Timer resolution

Hi,
We tried with nanosleep on HiFive Unleashed u540 of 1ns and got delay of approx 100-130usec.What could be the cause for this delay?
2) What is the lowest clock resolution that can be achieved?
3)What is the lowest sleep time that can be set?

Thanks!

Hi Pankaj Joshi,

The CPU clock frequency on your HiFive Unleashed FU540 chip is probably close to 1GHz. 1GHz is 10^9 Hz. So the cycle period, being the reciprocal of the clock rate, is 1/10^9 seconds, or 1 ns. The minimum time period that you’re seeking to delay for, then, is probably roughly identical to the the CPU clock rate. That means that using a library call like nanosleep() for this purpose – particularly one that will call into the kernel, and most likely involve an M mode transition in the kernel – is probably not the best approach here.
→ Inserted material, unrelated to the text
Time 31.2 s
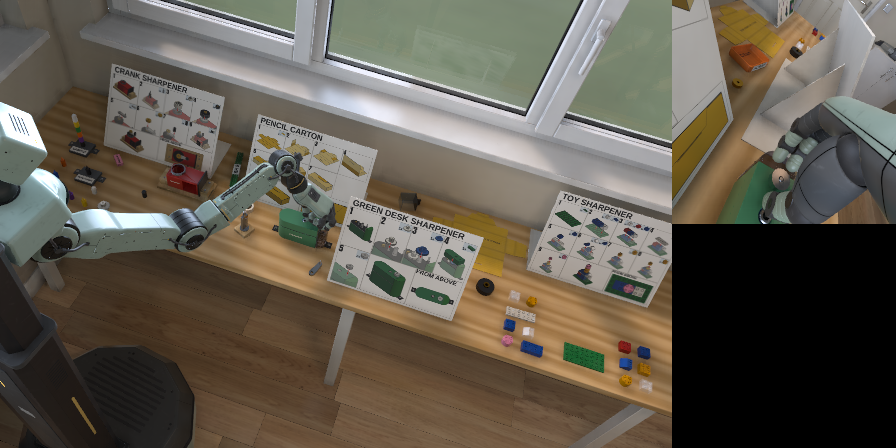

Assuming you’re designing specifically for the FU540 at 1GHz, if you want to delay for a single CPU cycle, it’s probably best to simply use a single “nop” assembly language instruction.

That written, 100-130µs does seem surprisingly long, even for calling nanosleep(). My assumption would be that the benchmark timing harness that you’re using probably represents a significant fraction of this time. Other simultaneous load on the system could be another factor here.

See also: Cycle Counts on Unleashed Board Seem Innaccurate?

Hi,
i tried to check clock cycles on HiFive Unleashed FU540 i am running following code to read the cycles

#include <stdio.h>

#define read_csr(reg) ({ unsigned long __tmp; \

asm volatile ("csrr %0, " #reg : “=r”(__tmp)); \

__tmp; })

#define write_csr(reg, val) ({ \

asm volatile ("csrw " #reg “, %0” :: “rK”(val)); })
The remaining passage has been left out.